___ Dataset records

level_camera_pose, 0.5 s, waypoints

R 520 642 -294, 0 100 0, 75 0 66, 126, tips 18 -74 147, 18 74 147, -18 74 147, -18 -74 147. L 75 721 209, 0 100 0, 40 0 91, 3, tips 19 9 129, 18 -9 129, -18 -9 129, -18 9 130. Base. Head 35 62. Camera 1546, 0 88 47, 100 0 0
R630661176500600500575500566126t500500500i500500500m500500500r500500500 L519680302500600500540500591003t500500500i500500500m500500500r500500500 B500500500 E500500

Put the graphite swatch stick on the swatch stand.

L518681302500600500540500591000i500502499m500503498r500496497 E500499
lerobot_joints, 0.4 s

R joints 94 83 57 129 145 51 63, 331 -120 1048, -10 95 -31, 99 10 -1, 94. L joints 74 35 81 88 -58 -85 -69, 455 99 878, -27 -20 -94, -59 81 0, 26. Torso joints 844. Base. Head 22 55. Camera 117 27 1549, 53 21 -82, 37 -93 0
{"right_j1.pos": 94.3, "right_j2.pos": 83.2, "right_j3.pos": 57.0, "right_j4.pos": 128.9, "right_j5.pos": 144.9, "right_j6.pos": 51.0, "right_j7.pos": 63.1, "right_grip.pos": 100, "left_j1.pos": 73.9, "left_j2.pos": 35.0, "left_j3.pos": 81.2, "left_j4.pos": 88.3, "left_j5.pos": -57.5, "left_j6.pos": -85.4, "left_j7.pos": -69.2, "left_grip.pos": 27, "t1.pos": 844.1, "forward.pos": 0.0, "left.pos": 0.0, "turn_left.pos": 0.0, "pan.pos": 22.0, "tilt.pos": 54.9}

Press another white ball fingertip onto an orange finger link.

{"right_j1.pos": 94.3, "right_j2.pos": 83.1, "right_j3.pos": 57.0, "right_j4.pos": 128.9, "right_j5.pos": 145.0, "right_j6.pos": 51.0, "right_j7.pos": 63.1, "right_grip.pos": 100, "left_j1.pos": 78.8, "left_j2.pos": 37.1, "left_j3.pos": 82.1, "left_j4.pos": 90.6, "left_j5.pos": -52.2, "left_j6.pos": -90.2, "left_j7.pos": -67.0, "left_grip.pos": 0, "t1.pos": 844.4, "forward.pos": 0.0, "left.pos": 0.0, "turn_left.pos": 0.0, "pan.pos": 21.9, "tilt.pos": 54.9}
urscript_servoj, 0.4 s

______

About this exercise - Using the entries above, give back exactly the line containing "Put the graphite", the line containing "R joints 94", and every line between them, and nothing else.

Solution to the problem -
Put the graphite swatch stick on the swatch stand.

L518681302500600500540500591000i500502499m500503498r500496497 E500499
lerobot_joints, 0.4 s

R joints 94 83 57 129 145 51 63, 331 -120 1048, -10 95 -31, 99 10 -1, 94. L joints 74 35 81 88 -58 -85 -69, 455 99 878, -27 -20 -94, -59 81 0, 26. Torso joints 844. Base. Head 22 55. Camera 117 27 1549, 53 21 -82, 37 -93 0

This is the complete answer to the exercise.